The .45/70 is a wonderful cartridge with an interesting history.
In 1868 Lt. Col. George Custer was serving a one-year “Time Out” at the request of the Military. But the Lakota Sioux didn’t like that one bit because, without Custer to play with, all the braves had to stay home with their Honey-do lists and the In-laws. So they complained about Custer’s absence to General Phil Sheridan and he, in turn, convinced President Grant to give Custer and early release from his “Time Out” so he could go save the Frontier.
When Custer was getting ready to go West his wife, Libby, noticed he was packing his beat-up old rifle from the Civil War.
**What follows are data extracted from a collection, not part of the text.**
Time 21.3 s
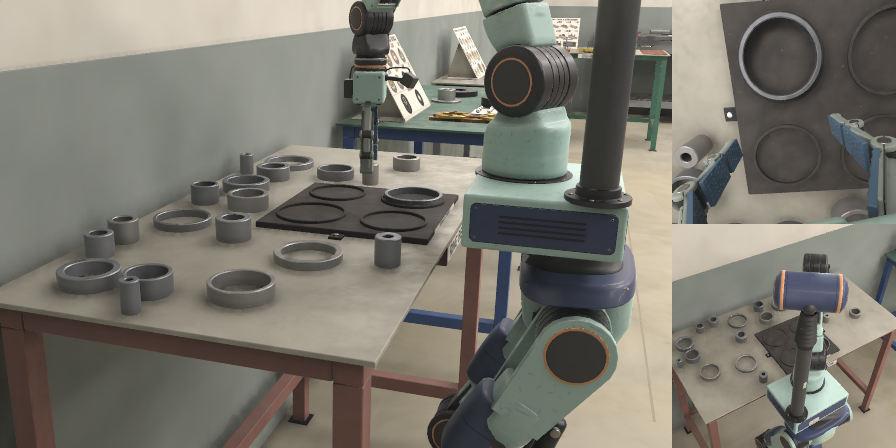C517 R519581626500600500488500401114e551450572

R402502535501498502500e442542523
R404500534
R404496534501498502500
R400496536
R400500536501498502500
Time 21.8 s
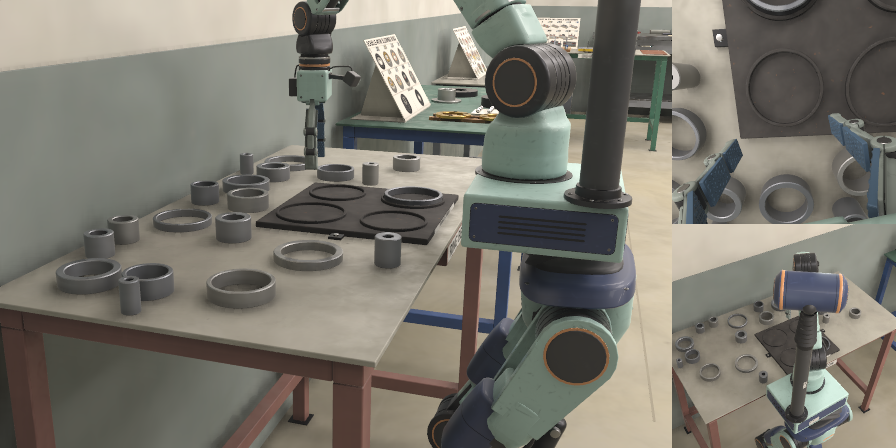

Always fashion-conscious, she called Grant and said she wouldn’t let the 7th Cavalry depart unless they had respectable new rifles.
Faced with this problem, Grant turned to his Secretary of War, a Manpower temp from S. Dakota named Mortimer Springfield (formerly Washeetsu Two-Mountains Blackfeather but he changed his name so it would fit on his business card) and asked him to figure out what the Army’s new rifle should be.
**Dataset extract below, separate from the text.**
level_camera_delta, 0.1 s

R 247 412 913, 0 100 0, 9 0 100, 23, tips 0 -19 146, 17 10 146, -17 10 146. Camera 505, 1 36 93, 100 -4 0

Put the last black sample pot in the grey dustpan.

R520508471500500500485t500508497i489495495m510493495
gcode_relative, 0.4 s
A fellow named Otis Rettig of the Singer Corporation made a full-court press to sell Springfield some weenie rifle called the 30/06, but Springfield couldn’t make up his mind. So he sent out a questionnaire asking if everyone thought the Army should have .30 caliber, bolt-action repeaters, or something more traditional.
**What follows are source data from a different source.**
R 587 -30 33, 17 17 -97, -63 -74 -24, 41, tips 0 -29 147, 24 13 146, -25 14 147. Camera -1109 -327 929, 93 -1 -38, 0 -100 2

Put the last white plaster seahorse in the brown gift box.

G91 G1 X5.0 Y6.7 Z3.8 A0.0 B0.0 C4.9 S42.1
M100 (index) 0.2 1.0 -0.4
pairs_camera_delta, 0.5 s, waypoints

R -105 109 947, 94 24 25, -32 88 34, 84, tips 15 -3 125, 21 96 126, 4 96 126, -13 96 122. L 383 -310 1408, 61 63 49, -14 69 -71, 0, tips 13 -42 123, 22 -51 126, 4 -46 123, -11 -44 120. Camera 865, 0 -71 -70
And the response to the questionnaire is how the 45/70 got its’ name. 45% of the respondents said they didn’t know hardly anywhere the 30/06 ammo could be bought and 70% of the respondents said they would rather the Army be armed with a nice, traditional single-shot that fired a bullet the size of a trapdoor. What Secretary Springfield forgot to mention to Grant is that all the responding letters came from the same address: 666 Little Bighorn Circle., Montana, 59031.
Once the rifle type and caliber were decided, the Government’s blinding speed got the new weapon into the hands of the Army in less than four years and in 1873 Custer and the 7th. - newly armed with the fashionable 45/70 Trapdoor Springfields - went off to joust with the western indigent tribes who, poor souls, had to struggle through the game with lever-action Yellow-Boy repeaters etc. After a number of rather smoky preseason scrimmages, everyone converged upon the Greasy Grass in late June of 1876 for the Centennial Homecoming Game, in which Army lost to Sioux by something like 236 to 48. It should also be noted that the .45/70 Trapdoor Springfield is the Sioux nation’s All-Time Favorite Rifle and Caliber even today.